Re: Indices of array variables are sometimes considered unset (or just display an error).
On Mon, Nov 5, 2018 at 6:01 PM Great Big Dot wrote: (...) > > [... A]ccessing the index list of multiple-element arrays > > fails when you append the unset expansion. With single-element > > arrays, it fails iff the element in question contains any special > > characters or whitespace, and thinks the array is unset otherwise. > > (Further testing shows that a value of the empty string also throws > > an error.) Finally, empty arrays are also considered unset[...] > > Oops, just realized what's causing this. I guess it isn't necessarily a > bug? Debatable, I guess. > > What's actually happening here is that the *indirection* expansion > "${!foo}", and not the *indices* expansion "${!foo[@]}", is what is being > preformed on something like "${!array[@]-}". Both expansions, while > unrelated, happen to use the same syntax, with the exception that > indirections apply to normal variables and index expansions apply to array > variables. For some reason, adding on the "${foo-default}" expansion causes > the former to be used instead of the latter. This can be seen here: Sorry, I'm having a hard time following this email thread. What is your ultimate goal or the actual problem you're trying to solve? (BTW, I would recommend against trying to do three expansions in one. It might be more terse, but it's hard to read and as you found out, leads to weird behavior)
Re: Indices of array variables are sometimes considered unset (or just display an error).
On Mon, Nov 5, 2018 at 10:38 PM Eduardo Bustamante wrote: > Sorry, I'm having a hard time following this email thread.
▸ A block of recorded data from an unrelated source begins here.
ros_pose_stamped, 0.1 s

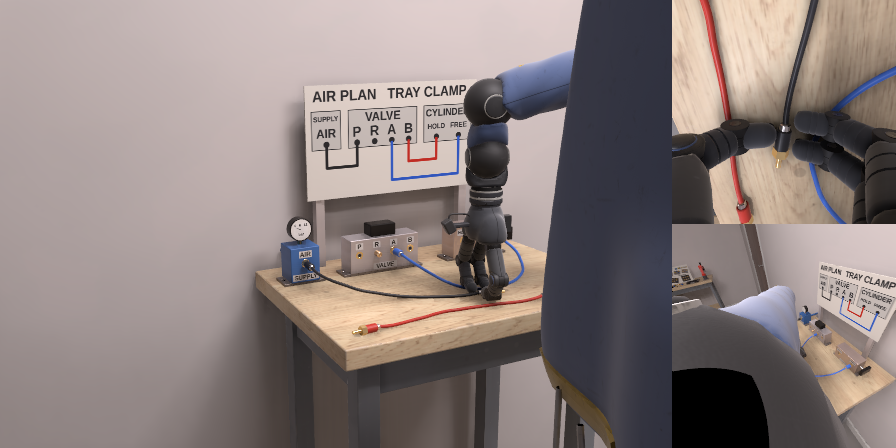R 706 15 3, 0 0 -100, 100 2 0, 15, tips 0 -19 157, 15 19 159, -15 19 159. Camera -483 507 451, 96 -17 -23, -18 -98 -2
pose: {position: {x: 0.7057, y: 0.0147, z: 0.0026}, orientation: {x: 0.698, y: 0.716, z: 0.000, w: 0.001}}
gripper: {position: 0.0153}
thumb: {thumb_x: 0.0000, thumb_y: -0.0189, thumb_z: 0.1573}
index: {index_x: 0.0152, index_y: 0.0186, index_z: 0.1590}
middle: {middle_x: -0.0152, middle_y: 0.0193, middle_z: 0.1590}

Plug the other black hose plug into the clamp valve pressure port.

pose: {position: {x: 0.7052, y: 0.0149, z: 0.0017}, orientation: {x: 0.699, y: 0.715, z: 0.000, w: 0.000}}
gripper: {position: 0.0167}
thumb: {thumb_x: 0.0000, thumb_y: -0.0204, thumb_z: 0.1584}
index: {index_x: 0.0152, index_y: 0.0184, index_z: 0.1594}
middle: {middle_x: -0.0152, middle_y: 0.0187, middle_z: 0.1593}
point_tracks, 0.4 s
I *think* the point is that OP expected that: (a) ${!var[@]-foo} expands to the indexes of var if ${var[@]} if set, else to `foo' whereas the behavior they observed is: (b) ${!var[@]-foo} expands to the value of the variable whose name is stored in ${var[@]} or to `foo' if that variable is unset Their expectation seems reasonable since "the variable whose name is stored in ${var[@]}" is kind of a weird thing.